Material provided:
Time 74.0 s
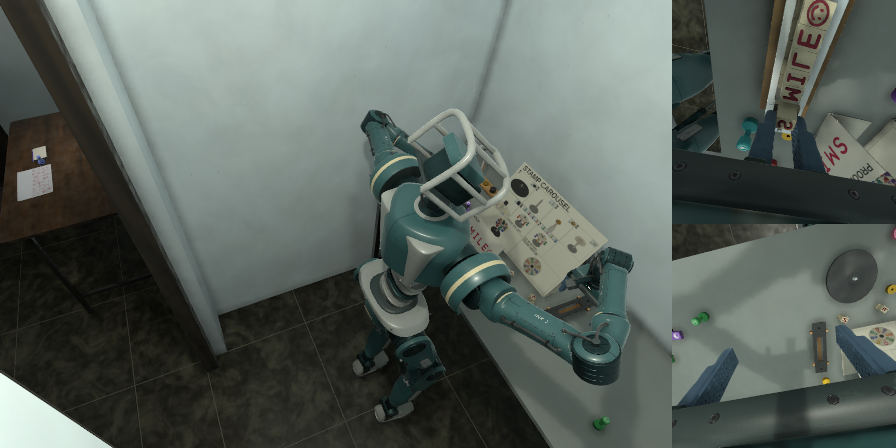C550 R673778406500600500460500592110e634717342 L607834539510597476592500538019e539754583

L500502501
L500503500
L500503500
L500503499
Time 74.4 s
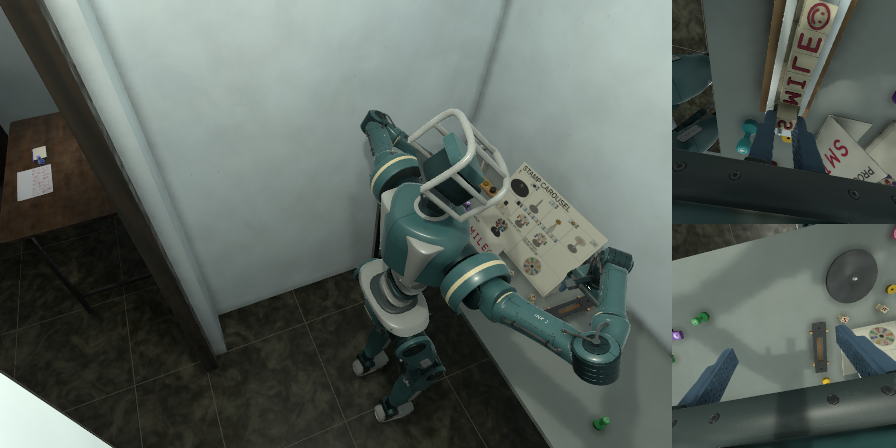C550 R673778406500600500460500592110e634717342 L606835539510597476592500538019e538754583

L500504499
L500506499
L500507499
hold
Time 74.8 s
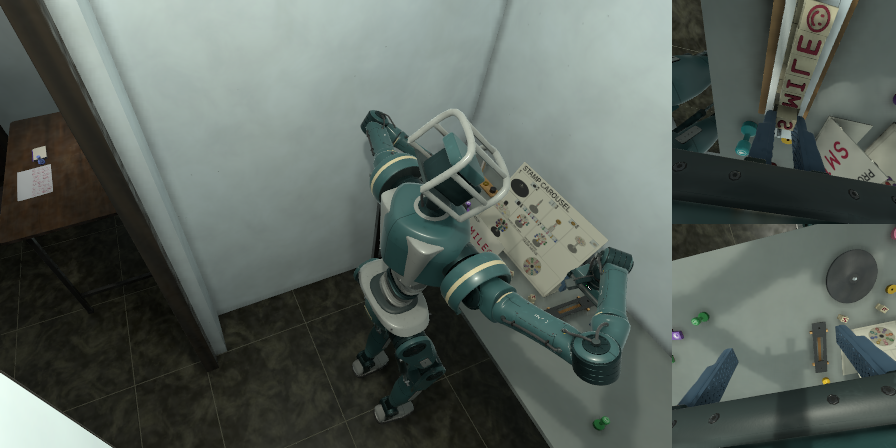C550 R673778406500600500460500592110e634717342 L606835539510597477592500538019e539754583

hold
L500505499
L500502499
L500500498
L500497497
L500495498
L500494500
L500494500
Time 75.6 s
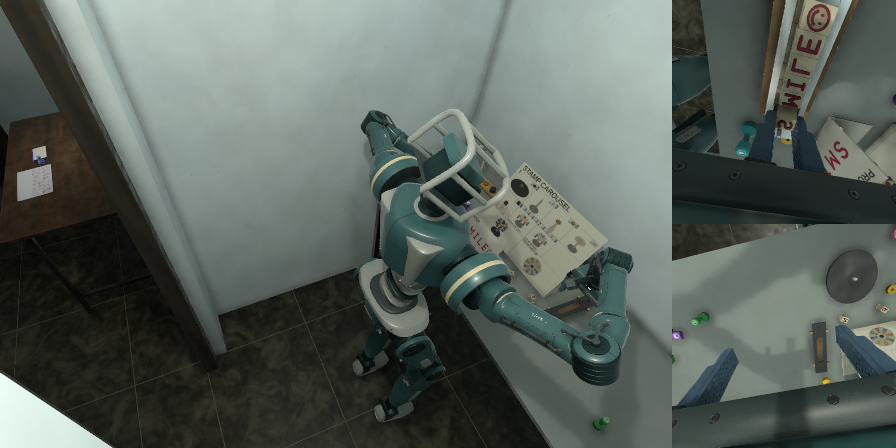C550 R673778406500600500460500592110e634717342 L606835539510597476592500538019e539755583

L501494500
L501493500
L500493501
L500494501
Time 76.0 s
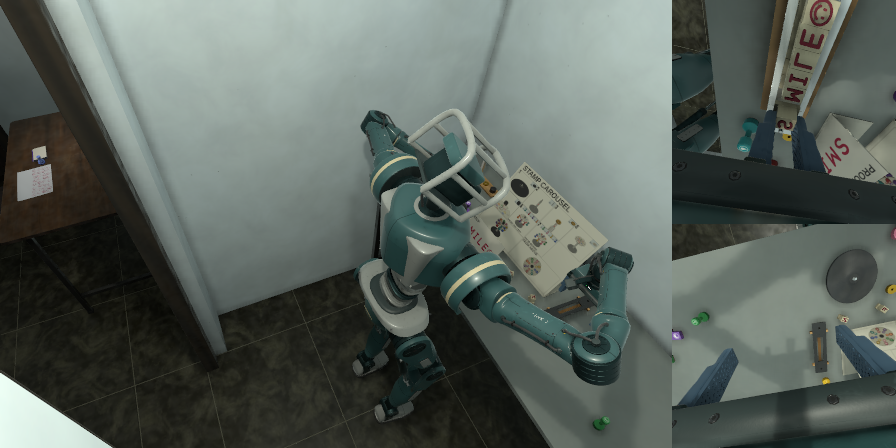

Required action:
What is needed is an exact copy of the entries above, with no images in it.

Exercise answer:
Time 74.0 s
C550 R673778406500600500460500592110e634717342 L607834539510597476592500538019e539754583

L500502501
L500503500
L500503500
L500503499
Time 74.4 s
C550 R673778406500600500460500592110e634717342 L606835539510597476592500538019e538754583

L500504499
L500506499
L500507499
hold
Time 74.8 s
C550 R673778406500600500460500592110e634717342 L606835539510597477592500538019e539754583

hold
L500505499
L500502499
L500500498
L500497497
L500495498
L500494500
L500494500
Time 75.6 s
C550 R673778406500600500460500592110e634717342 L606835539510597476592500538019e539755583

L501494500
L501493500
L500493501
L500494501
Time 76.0 s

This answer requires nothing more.